Surgeon Decides Not To Operate on Self
We are all faster and more creative when addressing someone else’s problem than when we’re addressing our own. This is why even the greatest surgeon doesn’t operate on himself. Read the short puzzle below and try to figure out how the prisoner escaped.
A prisoner desperately wants to escape. One day he discovers a rope in his cell. Trouble is, the rope is only half the length necessary to allow him to reach the ground safely. Yet he divides the rope in half, ties the two parts together, and escapes to his freedom.

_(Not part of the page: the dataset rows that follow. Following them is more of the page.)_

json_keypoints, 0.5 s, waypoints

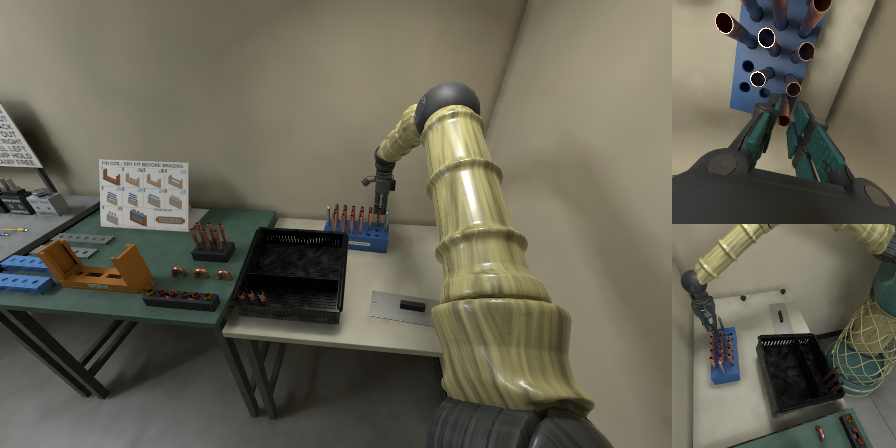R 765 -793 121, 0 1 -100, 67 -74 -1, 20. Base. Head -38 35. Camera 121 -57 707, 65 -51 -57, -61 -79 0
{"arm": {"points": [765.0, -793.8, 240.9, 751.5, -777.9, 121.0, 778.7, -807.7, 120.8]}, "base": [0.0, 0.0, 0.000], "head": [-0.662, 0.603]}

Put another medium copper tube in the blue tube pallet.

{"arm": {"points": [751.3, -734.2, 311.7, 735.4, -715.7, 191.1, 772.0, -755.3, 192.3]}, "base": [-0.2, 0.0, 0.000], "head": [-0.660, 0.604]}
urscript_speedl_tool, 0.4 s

This riddle was posed to 137 graduate students by Evan Polman of NYU and Kyle Emich of Cornell University. They asked half the students to think like they were the prisoner and the other half was asked to think like someone else was the prisoner. Fewer than 50% solved the riddle if they thought of themselves as the prisoner while more than 66% solved the problem if someone else was the prisoner. We are better when working on someone else’s problem than we are when working on our own issues. We just can’t see our own issues with the clarity and vision that someone else can. For the New Year, my number one suggestion is stop doing it yourself. No matter how simple, I think it is critical to outsource financial planning and investment management. The emotions of proper investing are not natural instincts. This coupled with our “me” bias often leads to less than stellar results. Each year DALBAR produces the Quantitative Analysis of Investor Behavior (QAIB). The quote from their website below is telling:
After conducting this year’s Quantitative Analysis of Investor Behavior (QAIB), Dalbar found that in 2011, the average equity fund investor underperformed the S&P 500 by 7.85%. The poor performance shows that psychological factors continue to harm the average investor and the remedies for these behaviors remain a work in progress.
The chart below shows the performance of the Do-It-Yourself (DIY) investor for the last twenty years. Unfortunately, the DIY model of investing usually leads to tragically poor results. The average DIY investor uses the rope to tie a noose rather than finding freedom. Increase the odds of achieving your Point of Independence; make it a new year’s priority to hire a very good financial planner.